Центурион - Скэрроу Саймон. Страница 60
— Не так уж и плохо, стоит лишь попробовать.
— Верю на слово. А теперь отведай тех фиников в меду. Они помогут отбить этот дух.
Начался непосредственно ужин, со всем его хором оживленных голосов. Катон на какое-то время переключил внимание с Юлии на двух князей, которые сидели бок о бок, но не перемолвились друг с другом ни словом, ни даже взглядом. Посадить их рядом было, в общем-то, ошибкой. Вероятно, распорядитель думал таким образом продемонстрировать гостям единение, но было видно невооруженным глазом, что оба брата друг друга как минимум презирают.
Макрон проследил за взглядом Катона и быстро ухватил мысли друга.
— Вот тебе и все единство, — сказал он вполголоса. — Как бы нам скоро не пришлось сражаться на два фронта.
— Будем надеяться, что до этого дело не дойдет.
Катон отвернулся и проворно подложил себе ломтиков конины со специями в густом соусе, пока Макрон не успел предложить ему еще один глаз.
Между тем правитель Вабат, зашевелившись, повернулся лицом к своим римским гостям.
— Ты везучий человек, посланник.
— В каком смысле, о венценосец?
— У тебя прекрасная дочь. И, несомненно, преданная.
— Хотелось бы так думать. — Семпроний с улыбкой похлопал Юлию по руке.
— Тут и думать нечего, — отозвался правитель. — Иногда я жалею, что у меня самого нет дочерей, а вместо них два сына — средний и младший, — что дерут друг друга, как волки в яме. И так было всегда. А когда они не драли друг друга, то начинали грызться со мной. Правда, что до Амета, то у него хотя бы сердце доброе, даром что отсутствуют мозги.
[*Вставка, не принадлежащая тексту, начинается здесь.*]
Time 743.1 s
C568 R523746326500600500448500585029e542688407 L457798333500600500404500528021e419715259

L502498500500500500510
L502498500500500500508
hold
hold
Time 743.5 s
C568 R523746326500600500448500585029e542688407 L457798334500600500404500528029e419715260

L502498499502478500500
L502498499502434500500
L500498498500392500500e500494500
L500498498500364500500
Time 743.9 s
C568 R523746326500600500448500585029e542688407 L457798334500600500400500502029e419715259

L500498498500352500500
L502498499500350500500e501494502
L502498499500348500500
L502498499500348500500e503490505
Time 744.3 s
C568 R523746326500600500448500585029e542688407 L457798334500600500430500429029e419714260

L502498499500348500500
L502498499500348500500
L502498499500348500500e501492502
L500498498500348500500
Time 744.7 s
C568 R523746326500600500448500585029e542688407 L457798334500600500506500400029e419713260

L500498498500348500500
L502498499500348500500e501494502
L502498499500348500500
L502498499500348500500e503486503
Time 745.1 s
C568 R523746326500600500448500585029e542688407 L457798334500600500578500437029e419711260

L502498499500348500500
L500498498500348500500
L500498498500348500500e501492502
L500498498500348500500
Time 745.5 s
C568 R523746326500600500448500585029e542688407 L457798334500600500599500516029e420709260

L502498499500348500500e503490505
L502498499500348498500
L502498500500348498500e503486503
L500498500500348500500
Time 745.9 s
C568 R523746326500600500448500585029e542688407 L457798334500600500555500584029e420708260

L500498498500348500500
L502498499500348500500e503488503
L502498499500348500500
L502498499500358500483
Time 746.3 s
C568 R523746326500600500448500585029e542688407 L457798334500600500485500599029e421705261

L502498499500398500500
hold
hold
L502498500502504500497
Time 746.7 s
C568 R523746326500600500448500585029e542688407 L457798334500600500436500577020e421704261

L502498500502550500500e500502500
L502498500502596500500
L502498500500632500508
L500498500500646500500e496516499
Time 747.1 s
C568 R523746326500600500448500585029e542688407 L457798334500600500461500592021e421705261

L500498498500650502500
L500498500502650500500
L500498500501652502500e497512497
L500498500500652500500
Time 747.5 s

Удивительно было, что старик так открыто говорит об этом непосредственно перед своими сыновьями. Было видно, как у Вабата за спиной машинально, с ледяным равнодушием жует пищу Балт, угрюмо уставясь перед собой. Заслышав, что речь идет о нем, к отцу обернулся Амет. Сонливая отрешенность на его лице сменилась гримасой недовольства.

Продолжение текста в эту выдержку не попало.